Tag Archives: manju kulkarni

Why Facebook Doesn’t Stop Eyeballs On Hate !

White supremacy groups are proliferating, targeting people of all races while social media organizations, like Facebook and Twitter, have been accused of shielding racist posts. In times of COVID when the pandemic has redefined our lives and heightened our exposure to digital content, the danger of online hate is real.

Racist posts are couched in clever ways. Chris Gray, who left Facebook in 2018, said to the New Yorker, that racist or violence engendering posts were “constantly getting reported, but the posts that ended up in my queue never quite went over the line to where I could delete them. The wording would always be just vague enough.”

Additionally, social media companies are reluctant to take action unless forced to by a public media backlash. Content with sizable follower counts, or with significant cultural or political clout – content whose removal might interrupt a meaningful flow of revenue, have been left to multiply.  Former employees say that only public media storms have forced social media organizations to take action. Fear of political repercussions or loss of revenue makes their response to racist posts sluggish.

At the core of the problem is the monetization of attention. Algorithms are trained on augmenting posts that generate eyeballs. The content-moderation priorities won’t change until its algorithms stop amplifying whatever content is most enthralling or emotionally manipulative. This might require a new business model, perhaps even a less profitable one, which is why objectors aren’t hopeful that it will happen voluntarily, the New Yorker reported.
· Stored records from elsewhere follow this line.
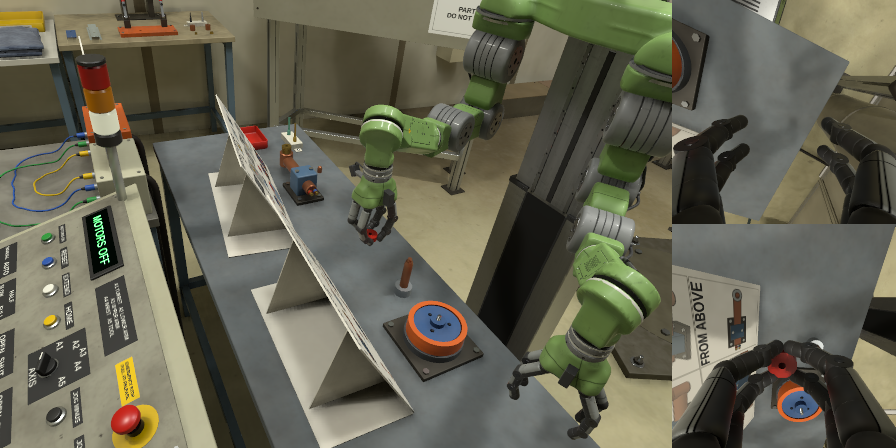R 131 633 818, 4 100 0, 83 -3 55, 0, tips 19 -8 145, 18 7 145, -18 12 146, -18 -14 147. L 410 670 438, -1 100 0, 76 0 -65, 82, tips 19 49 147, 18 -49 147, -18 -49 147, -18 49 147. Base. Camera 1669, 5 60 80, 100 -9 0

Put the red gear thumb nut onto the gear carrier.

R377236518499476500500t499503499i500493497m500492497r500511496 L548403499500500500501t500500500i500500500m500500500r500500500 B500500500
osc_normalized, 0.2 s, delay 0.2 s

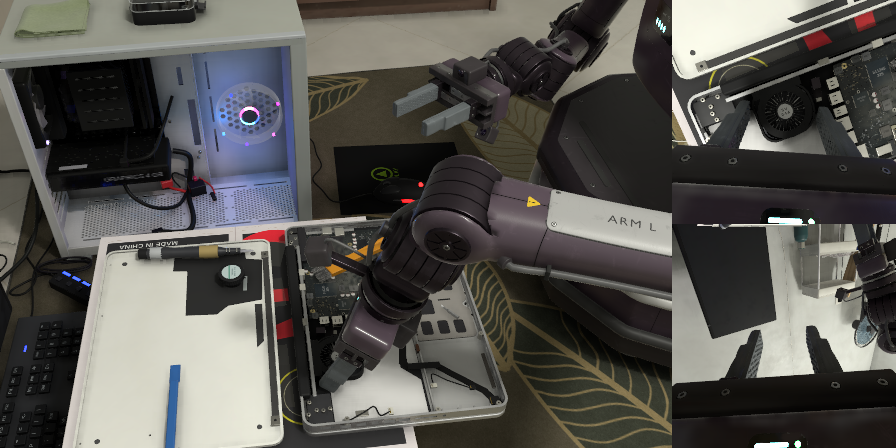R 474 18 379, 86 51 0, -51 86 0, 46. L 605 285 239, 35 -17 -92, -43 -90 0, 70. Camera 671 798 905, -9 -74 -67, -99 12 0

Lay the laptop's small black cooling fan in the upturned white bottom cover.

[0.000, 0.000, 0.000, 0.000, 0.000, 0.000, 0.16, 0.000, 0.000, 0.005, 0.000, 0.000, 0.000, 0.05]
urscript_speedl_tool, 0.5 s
At an Ethnic Media Services briefing on, October 9th, Neil Ruiz, associate director of Global Migration and Demography Research at the Pew Research Center, shared the findings from his new report: “Many Black and Asian Americans Say They Have Experienced Discrimination Amid the COVID-19 Outbreak” 

Panellists discussed how hate is contagious, much like a virus, and that President’s social media posts are not helping. His use of terms words like ‘China virus’ feed the fear of a ‘yellow peril’ stereotype, and incites violence against Asian Americans. And yet the social media companies do nothing.
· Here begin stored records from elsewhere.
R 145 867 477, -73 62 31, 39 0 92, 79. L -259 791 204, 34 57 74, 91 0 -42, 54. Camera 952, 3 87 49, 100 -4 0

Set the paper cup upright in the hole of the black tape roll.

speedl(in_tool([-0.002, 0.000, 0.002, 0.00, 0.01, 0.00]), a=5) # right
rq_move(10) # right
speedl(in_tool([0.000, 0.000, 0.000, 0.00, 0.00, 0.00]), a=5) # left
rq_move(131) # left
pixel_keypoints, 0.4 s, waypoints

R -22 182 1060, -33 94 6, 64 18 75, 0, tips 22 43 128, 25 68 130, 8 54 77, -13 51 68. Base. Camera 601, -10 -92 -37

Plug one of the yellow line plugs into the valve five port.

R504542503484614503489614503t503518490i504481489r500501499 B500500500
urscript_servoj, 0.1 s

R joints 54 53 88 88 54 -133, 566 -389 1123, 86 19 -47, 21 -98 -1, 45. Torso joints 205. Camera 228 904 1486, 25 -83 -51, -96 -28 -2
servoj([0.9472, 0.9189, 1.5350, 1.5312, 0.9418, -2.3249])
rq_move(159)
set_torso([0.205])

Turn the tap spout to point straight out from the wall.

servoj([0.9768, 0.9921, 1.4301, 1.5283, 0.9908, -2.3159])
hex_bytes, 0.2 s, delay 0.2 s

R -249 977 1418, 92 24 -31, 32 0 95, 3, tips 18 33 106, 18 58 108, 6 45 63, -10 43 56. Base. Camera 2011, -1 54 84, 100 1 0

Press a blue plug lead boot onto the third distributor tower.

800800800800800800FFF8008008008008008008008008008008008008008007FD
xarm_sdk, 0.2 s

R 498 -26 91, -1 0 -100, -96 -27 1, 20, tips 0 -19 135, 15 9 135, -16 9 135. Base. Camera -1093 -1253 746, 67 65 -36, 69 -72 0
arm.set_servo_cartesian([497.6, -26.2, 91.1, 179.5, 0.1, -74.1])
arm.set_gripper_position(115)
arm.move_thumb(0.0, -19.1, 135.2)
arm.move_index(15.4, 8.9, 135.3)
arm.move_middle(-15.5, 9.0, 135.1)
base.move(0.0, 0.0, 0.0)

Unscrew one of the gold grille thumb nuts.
Donald Trump’s Facebook post in December 2015 calling for “a total and complete shutdown of Muslims entering the United States,” insinuated that Muslims – all 1.8 billion of them, presumably – “have no sense of reason or respect for human life.” 

According to the Times, Mark Zuckerberg, Facebook’s CEO was personally “appalled” by Trump’s post. Still, his top officials held a series of meetings to decide, given Trump’s prominence, whether an exception ought to be made. In order to avoid incurring the wrath of Trump and his supporters,Trump’s post stayed up.
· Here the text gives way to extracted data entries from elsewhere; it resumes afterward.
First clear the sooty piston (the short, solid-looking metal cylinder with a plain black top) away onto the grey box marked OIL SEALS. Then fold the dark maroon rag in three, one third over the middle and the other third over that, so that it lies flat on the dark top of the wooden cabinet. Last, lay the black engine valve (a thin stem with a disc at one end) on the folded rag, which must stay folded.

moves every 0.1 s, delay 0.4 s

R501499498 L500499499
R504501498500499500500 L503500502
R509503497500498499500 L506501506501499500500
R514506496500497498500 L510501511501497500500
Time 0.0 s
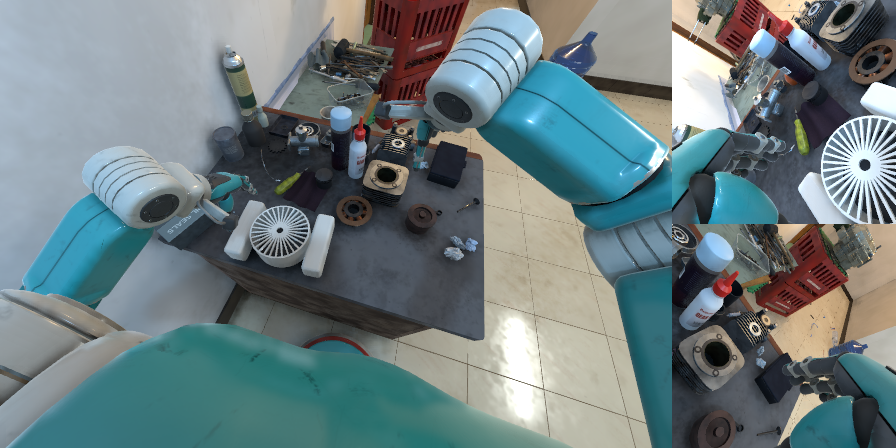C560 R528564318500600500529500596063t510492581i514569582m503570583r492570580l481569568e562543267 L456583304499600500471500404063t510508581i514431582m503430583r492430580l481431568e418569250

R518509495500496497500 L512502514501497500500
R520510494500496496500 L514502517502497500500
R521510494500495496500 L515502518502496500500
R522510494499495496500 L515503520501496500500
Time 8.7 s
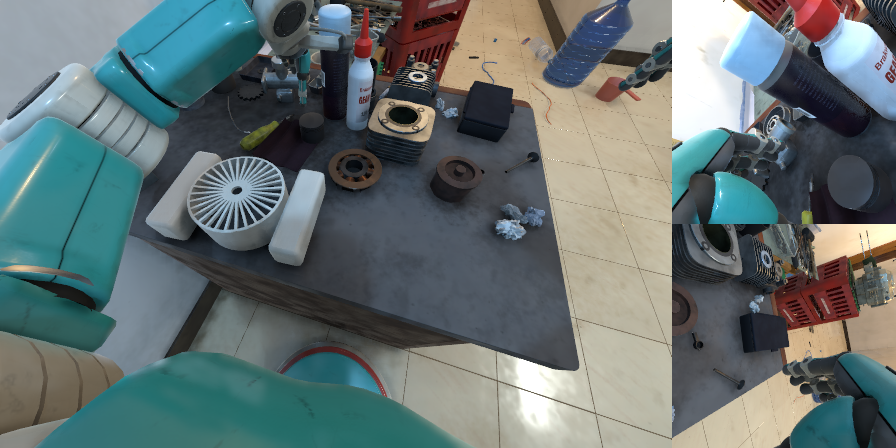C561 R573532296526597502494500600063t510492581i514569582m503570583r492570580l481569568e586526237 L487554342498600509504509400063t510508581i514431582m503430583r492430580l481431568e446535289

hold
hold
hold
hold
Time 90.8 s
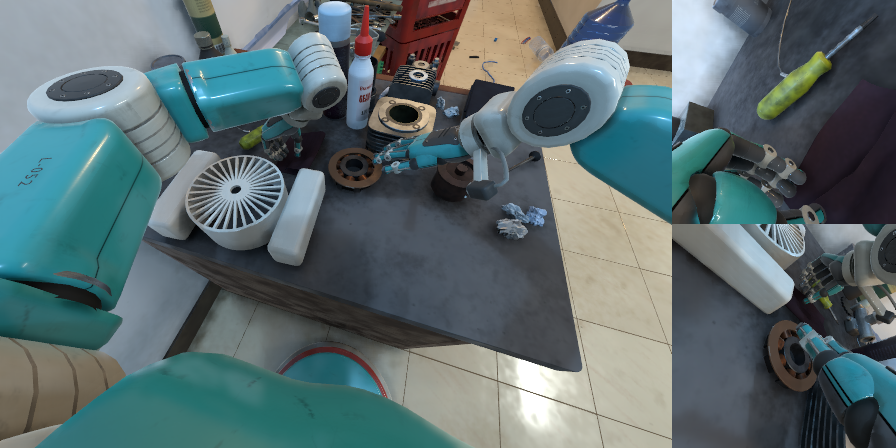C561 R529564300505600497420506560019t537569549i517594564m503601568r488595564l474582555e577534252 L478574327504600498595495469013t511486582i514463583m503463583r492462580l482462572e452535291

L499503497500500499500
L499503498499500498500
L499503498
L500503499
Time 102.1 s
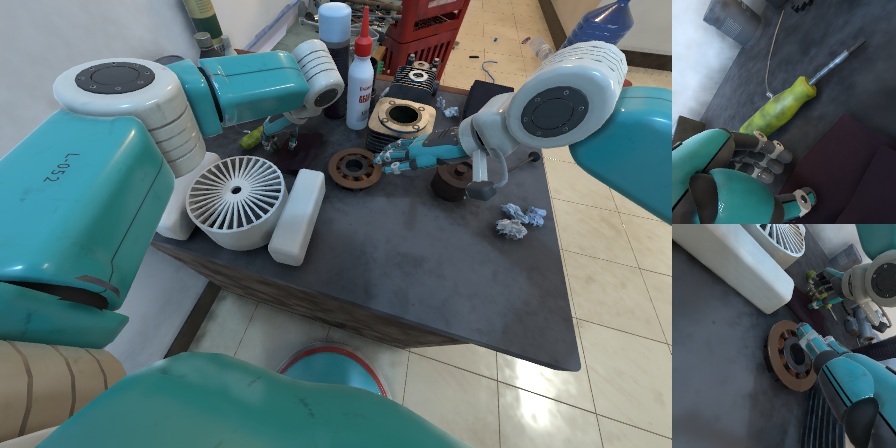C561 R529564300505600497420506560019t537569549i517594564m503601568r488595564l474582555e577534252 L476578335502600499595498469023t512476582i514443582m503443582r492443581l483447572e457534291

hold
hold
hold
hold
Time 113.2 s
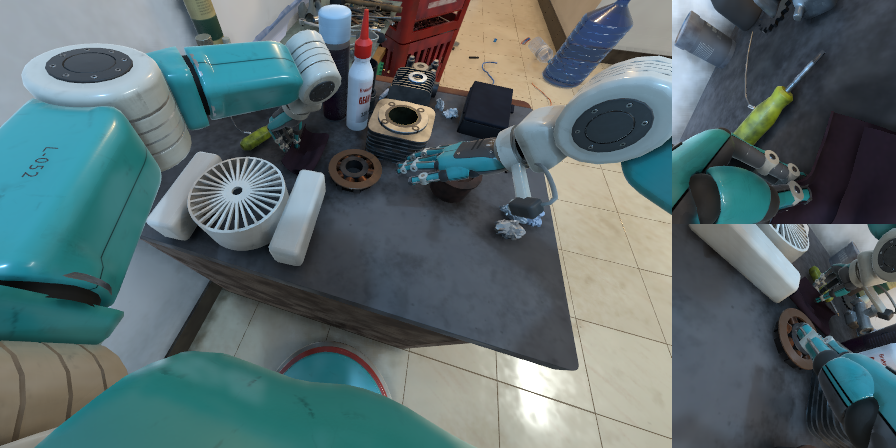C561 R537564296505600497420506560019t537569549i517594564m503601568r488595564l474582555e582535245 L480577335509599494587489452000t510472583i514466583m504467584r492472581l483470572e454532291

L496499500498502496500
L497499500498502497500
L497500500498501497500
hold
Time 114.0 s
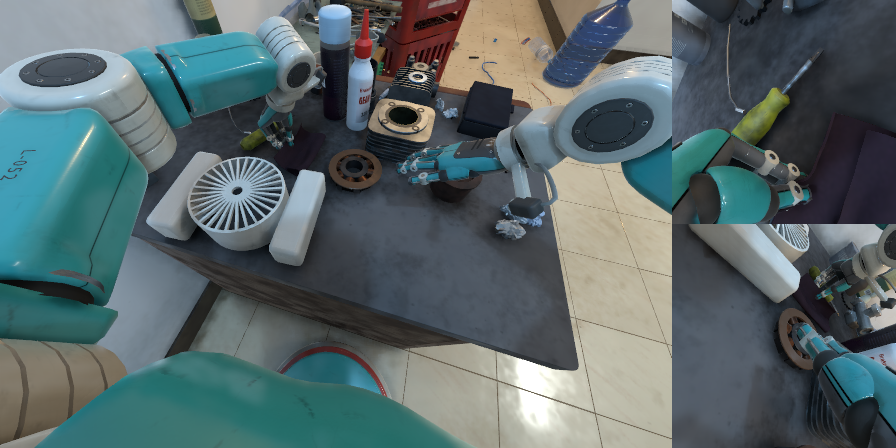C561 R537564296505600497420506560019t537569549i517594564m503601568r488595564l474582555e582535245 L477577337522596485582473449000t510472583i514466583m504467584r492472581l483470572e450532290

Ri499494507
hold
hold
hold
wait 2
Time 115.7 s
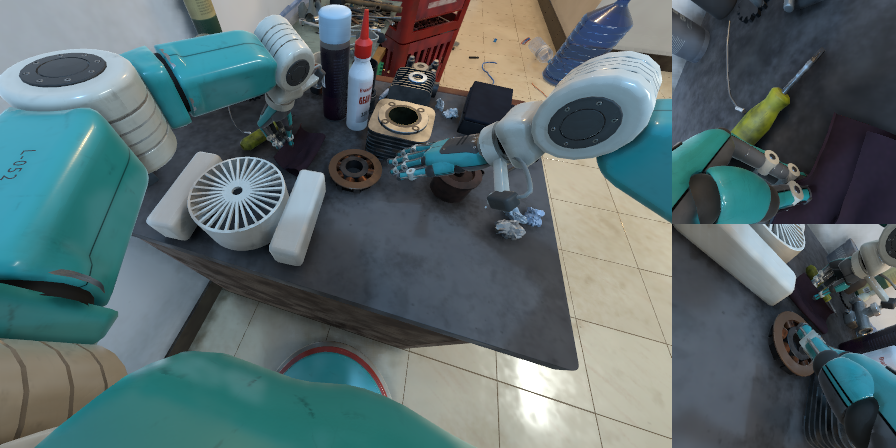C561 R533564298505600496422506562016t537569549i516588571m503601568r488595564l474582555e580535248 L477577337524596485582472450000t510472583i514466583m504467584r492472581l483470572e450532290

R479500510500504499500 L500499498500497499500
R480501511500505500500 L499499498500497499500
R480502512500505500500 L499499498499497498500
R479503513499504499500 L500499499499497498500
Going into the elections, violence against races increases, said Mike German, at the briefing.  German, who served as an FBI agent for 16 years and infiltrated violent white nationalist organizations, spoke of the government’s failure to include racist, anti-Semitic, Islamophobic, and xenophobic violence committed by white nationalists within its counterterrorism mandate. The government does not track white supremacist violence, he said.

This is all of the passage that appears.